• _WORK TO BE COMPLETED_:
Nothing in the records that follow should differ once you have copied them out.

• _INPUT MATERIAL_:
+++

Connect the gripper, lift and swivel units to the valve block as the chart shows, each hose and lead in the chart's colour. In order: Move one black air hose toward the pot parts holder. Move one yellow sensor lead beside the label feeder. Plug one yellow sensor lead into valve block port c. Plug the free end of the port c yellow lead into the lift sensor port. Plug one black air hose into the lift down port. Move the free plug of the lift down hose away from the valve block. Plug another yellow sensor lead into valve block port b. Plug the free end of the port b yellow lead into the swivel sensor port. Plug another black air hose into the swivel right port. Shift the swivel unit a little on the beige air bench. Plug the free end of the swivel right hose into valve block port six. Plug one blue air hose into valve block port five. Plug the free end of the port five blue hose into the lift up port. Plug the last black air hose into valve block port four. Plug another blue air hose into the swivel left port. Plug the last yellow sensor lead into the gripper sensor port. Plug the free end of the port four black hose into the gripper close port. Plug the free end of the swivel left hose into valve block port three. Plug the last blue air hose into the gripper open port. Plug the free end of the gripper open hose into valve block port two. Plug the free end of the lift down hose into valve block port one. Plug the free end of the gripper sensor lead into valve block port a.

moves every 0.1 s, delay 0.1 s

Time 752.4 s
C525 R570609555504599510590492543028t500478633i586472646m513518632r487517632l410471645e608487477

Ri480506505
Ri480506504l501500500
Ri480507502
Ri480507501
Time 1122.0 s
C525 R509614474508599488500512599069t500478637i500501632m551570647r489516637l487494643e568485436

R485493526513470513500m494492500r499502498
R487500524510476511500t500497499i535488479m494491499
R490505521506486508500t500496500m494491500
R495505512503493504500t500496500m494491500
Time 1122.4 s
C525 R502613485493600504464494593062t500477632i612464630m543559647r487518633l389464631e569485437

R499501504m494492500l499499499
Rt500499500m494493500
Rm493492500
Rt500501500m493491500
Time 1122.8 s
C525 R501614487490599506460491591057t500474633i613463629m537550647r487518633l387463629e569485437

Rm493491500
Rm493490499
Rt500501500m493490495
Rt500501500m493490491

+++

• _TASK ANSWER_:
Connect the gripper, lift and swivel units to the valve block as the chart shows, each hose and lead in the chart's colour. In order: Move one black air hose toward the pot parts holder. Move one yellow sensor lead beside the label feeder. Plug one yellow sensor lead into valve block port c. Plug the free end of the port c yellow lead into the lift sensor port. Plug one black air hose into the lift down port. Move the free plug of the lift down hose away from the valve block. Plug another yellow sensor lead into valve block port b. Plug the free end of the port b yellow lead into the swivel sensor port. Plug another black air hose into the swivel right port. Shift the swivel unit a little on the beige air bench. Plug the free end of the swivel right hose into valve block port six. Plug one blue air hose into valve block port five. Plug the free end of the port five blue hose into the lift up port. Plug the last black air hose into valve block port four. Plug another blue air hose into the swivel left port. Plug the last yellow sensor lead into the gripper sensor port. Plug the free end of the port four black hose into the gripper close port. Plug the free end of the swivel left hose into valve block port three. Plug the last blue air hose into the gripper open port. Plug the free end of the gripper open hose into valve block port two. Plug the free end of the lift down hose into valve block port one. Plug the free end of the gripper sensor lead into valve block port a.

moves every 0.1 s, delay 0.1 s

Time 752.4 s
C525 R570609555504599510590492543028t500478633i586472646m513518632r487517632l410471645e608487477

Ri480506505
Ri480506504l501500500
Ri480507502
Ri480507501
Time 1122.0 s
C525 R509614474508599488500512599069t500478637i500501632m551570647r489516637l487494643e568485436

R485493526513470513500m494492500r499502498
R487500524510476511500t500497499i535488479m494491499
R490505521506486508500t500496500m494491500
R495505512503493504500t500496500m494491500
Time 1122.4 s
C525 R502613485493600504464494593062t500477632i612464630m543559647r487518633l389464631e569485437

R499501504m494492500l499499499
Rt500499500m494493500
Rm493492500
Rt500501500m493491500
Time 1122.8 s
C525 R501614487490599506460491591057t500474633i613463629m537550647r487518633l387463629e569485437

Rm493491500
Rm493490499
Rt500501500m493490495
Rt500501500m493490491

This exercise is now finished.